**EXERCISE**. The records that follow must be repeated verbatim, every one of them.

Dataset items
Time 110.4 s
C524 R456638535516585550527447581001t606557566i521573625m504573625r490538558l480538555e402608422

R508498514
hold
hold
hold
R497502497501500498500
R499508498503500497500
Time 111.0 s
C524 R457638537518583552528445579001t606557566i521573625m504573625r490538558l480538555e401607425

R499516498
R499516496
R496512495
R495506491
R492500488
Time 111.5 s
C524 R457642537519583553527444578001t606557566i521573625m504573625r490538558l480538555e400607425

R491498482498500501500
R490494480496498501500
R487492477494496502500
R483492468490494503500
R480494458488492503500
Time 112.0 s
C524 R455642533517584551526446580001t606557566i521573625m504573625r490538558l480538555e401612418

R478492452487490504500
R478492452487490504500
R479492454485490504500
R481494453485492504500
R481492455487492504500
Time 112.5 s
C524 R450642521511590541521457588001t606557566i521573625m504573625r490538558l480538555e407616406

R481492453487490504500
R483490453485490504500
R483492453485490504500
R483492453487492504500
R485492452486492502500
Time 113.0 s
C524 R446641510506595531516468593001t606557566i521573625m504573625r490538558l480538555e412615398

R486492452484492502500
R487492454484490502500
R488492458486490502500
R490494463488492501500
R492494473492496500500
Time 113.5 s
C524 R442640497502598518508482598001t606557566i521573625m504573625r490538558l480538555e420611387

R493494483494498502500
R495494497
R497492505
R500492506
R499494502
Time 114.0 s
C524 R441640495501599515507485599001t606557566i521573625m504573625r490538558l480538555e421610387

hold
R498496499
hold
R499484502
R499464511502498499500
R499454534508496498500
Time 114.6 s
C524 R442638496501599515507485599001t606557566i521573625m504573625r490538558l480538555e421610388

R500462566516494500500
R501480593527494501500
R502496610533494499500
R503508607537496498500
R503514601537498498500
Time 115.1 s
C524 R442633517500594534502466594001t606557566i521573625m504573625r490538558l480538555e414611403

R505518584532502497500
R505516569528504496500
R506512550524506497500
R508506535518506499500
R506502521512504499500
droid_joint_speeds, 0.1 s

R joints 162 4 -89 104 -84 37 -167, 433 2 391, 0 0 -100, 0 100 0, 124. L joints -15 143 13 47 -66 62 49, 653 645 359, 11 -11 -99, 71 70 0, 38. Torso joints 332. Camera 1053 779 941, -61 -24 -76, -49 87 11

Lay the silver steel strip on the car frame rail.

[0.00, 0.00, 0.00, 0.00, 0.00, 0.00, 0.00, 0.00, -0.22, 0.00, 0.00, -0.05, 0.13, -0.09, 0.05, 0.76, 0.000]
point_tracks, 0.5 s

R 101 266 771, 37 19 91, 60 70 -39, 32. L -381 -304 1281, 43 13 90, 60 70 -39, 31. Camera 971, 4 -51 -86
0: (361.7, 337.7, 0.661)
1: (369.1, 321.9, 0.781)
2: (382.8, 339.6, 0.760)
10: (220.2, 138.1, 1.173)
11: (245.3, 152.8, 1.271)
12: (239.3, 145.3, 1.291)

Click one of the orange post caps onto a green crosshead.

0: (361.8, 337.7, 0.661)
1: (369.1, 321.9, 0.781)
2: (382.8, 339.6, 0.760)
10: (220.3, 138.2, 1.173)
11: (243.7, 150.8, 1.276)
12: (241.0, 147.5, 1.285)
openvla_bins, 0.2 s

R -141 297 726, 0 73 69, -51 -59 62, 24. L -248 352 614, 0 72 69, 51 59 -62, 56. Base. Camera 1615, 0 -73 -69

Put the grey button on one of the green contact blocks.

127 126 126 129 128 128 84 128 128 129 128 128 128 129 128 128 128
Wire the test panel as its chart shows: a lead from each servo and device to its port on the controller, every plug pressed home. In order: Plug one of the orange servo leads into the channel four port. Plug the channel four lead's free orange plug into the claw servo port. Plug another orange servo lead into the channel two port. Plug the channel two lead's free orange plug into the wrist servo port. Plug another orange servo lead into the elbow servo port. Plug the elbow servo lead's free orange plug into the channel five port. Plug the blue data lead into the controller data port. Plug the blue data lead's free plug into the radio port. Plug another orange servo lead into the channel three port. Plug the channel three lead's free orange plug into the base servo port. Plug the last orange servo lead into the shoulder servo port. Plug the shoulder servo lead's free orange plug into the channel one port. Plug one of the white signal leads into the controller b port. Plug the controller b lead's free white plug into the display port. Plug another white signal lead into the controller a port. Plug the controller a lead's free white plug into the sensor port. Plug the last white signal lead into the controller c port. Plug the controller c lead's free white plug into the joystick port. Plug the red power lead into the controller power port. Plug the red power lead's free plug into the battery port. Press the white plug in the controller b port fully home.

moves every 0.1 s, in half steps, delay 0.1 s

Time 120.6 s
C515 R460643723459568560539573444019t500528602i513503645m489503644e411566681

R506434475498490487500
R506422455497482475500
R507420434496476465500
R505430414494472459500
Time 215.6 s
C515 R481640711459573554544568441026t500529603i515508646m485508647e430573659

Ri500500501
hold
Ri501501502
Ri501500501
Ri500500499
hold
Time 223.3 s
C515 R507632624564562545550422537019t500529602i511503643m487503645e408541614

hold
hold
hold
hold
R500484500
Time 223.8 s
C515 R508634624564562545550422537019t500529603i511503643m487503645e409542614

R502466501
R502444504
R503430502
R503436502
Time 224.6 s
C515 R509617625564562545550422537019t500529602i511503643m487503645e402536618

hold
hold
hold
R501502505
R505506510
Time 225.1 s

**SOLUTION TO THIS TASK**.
Time 110.4 s
C524 R456638535516585550527447581001t606557566i521573625m504573625r490538558l480538555e402608422

R508498514
hold
hold
hold
R497502497501500498500
R499508498503500497500
Time 111.0 s
C524 R457638537518583552528445579001t606557566i521573625m504573625r490538558l480538555e401607425

R499516498
R499516496
R496512495
R495506491
R492500488
Time 111.5 s
C524 R457642537519583553527444578001t606557566i521573625m504573625r490538558l480538555e400607425

R491498482498500501500
R490494480496498501500
R487492477494496502500
R483492468490494503500
R480494458488492503500
Time 112.0 s
C524 R455642533517584551526446580001t606557566i521573625m504573625r490538558l480538555e401612418

R478492452487490504500
R478492452487490504500
R479492454485490504500
R481494453485492504500
R481492455487492504500
Time 112.5 s
C524 R450642521511590541521457588001t606557566i521573625m504573625r490538558l480538555e407616406

R481492453487490504500
R483490453485490504500
R483492453485490504500
R483492453487492504500
R485492452486492502500
Time 113.0 s
C524 R446641510506595531516468593001t606557566i521573625m504573625r490538558l480538555e412615398

R486492452484492502500
R487492454484490502500
R488492458486490502500
R490494463488492501500
R492494473492496500500
Time 113.5 s
C524 R442640497502598518508482598001t606557566i521573625m504573625r490538558l480538555e420611387

R493494483494498502500
R495494497
R497492505
R500492506
R499494502
Time 114.0 s
C524 R441640495501599515507485599001t606557566i521573625m504573625r490538558l480538555e421610387

hold
R498496499
hold
R499484502
R499464511502498499500
R499454534508496498500
Time 114.6 s
C524 R442638496501599515507485599001t606557566i521573625m504573625r490538558l480538555e421610388

R500462566516494500500
R501480593527494501500
R502496610533494499500
R503508607537496498500
R503514601537498498500
Time 115.1 s
C524 R442633517500594534502466594001t606557566i521573625m504573625r490538558l480538555e414611403

R505518584532502497500
R505516569528504496500
R506512550524506497500
R508506535518506499500
R506502521512504499500
droid_joint_speeds, 0.1 s

R joints 162 4 -89 104 -84 37 -167, 433 2 391, 0 0 -100, 0 100 0, 124. L joints -15 143 13 47 -66 62 49, 653 645 359, 11 -11 -99, 71 70 0, 38. Torso joints 332. Camera 1053 779 941, -61 -24 -76, -49 87 11

Lay the silver steel strip on the car frame rail.

[0.00, 0.00, 0.00, 0.00, 0.00, 0.00, 0.00, 0.00, -0.22, 0.00, 0.00, -0.05, 0.13, -0.09, 0.05, 0.76, 0.000]
point_tracks, 0.5 s

R 101 266 771, 37 19 91, 60 70 -39, 32. L -381 -304 1281, 43 13 90, 60 70 -39, 31. Camera 971, 4 -51 -86
0: (361.7, 337.7, 0.661)
1: (369.1, 321.9, 0.781)
2: (382.8, 339.6, 0.760)
10: (220.2, 138.1, 1.173)
11: (245.3, 152.8, 1.271)
12: (239.3, 145.3, 1.291)

Click one of the orange post caps onto a green crosshead.

0: (361.8, 337.7, 0.661)
1: (369.1, 321.9, 0.781)
2: (382.8, 339.6, 0.760)
10: (220.3, 138.2, 1.173)
11: (243.7, 150.8, 1.276)
12: (241.0, 147.5, 1.285)
openvla_bins, 0.2 s

R -141 297 726, 0 73 69, -51 -59 62, 24. L -248 352 614, 0 72 69, 51 59 -62, 56. Base. Camera 1615, 0 -73 -69

Put the grey button on one of the green contact blocks.

127 126 126 129 128 128 84 128 128 129 128 128 128 129 128 128 128
Wire the test panel as its chart shows: a lead from each servo and device to its port on the controller, every plug pressed home. In order: Plug one of the orange servo leads into the channel four port. Plug the channel four lead's free orange plug into the claw servo port. Plug another orange servo lead into the channel two port. Plug the channel two lead's free orange plug into the wrist servo port. Plug another orange servo lead into the elbow servo port. Plug the elbow servo lead's free orange plug into the channel five port. Plug the blue data lead into the controller data port. Plug the blue data lead's free plug into the radio port. Plug another orange servo lead into the channel three port. Plug the channel three lead's free orange plug into the base servo port. Plug the last orange servo lead into the shoulder servo port. Plug the shoulder servo lead's free orange plug into the channel one port. Plug one of the white signal leads into the controller b port. Plug the controller b lead's free white plug into the display port. Plug another white signal lead into the controller a port. Plug the controller a lead's free white plug into the sensor port. Plug the last white signal lead into the controller c port. Plug the controller c lead's free white plug into the joystick port. Plug the red power lead into the controller power port. Plug the red power lead's free plug into the battery port. Press the white plug in the controller b port fully home.

moves every 0.1 s, in half steps, delay 0.1 s

Time 120.6 s
C515 R460643723459568560539573444019t500528602i513503645m489503644e411566681

R506434475498490487500
R506422455497482475500
R507420434496476465500
R505430414494472459500
Time 215.6 s
C515 R481640711459573554544568441026t500529603i515508646m485508647e430573659

Ri500500501
hold
Ri501501502
Ri501500501
Ri500500499
hold
Time 223.3 s
C515 R507632624564562545550422537019t500529602i511503643m487503645e408541614

hold
hold
hold
hold
R500484500
Time 223.8 s
C515 R508634624564562545550422537019t500529603i511503643m487503645e409542614

R502466501
R502444504
R503430502
R503436502
Time 224.6 s
C515 R509617625564562545550422537019t500529602i511503643m487503645e402536618

hold
hold
hold
R501502505
R505506510
Time 225.1 s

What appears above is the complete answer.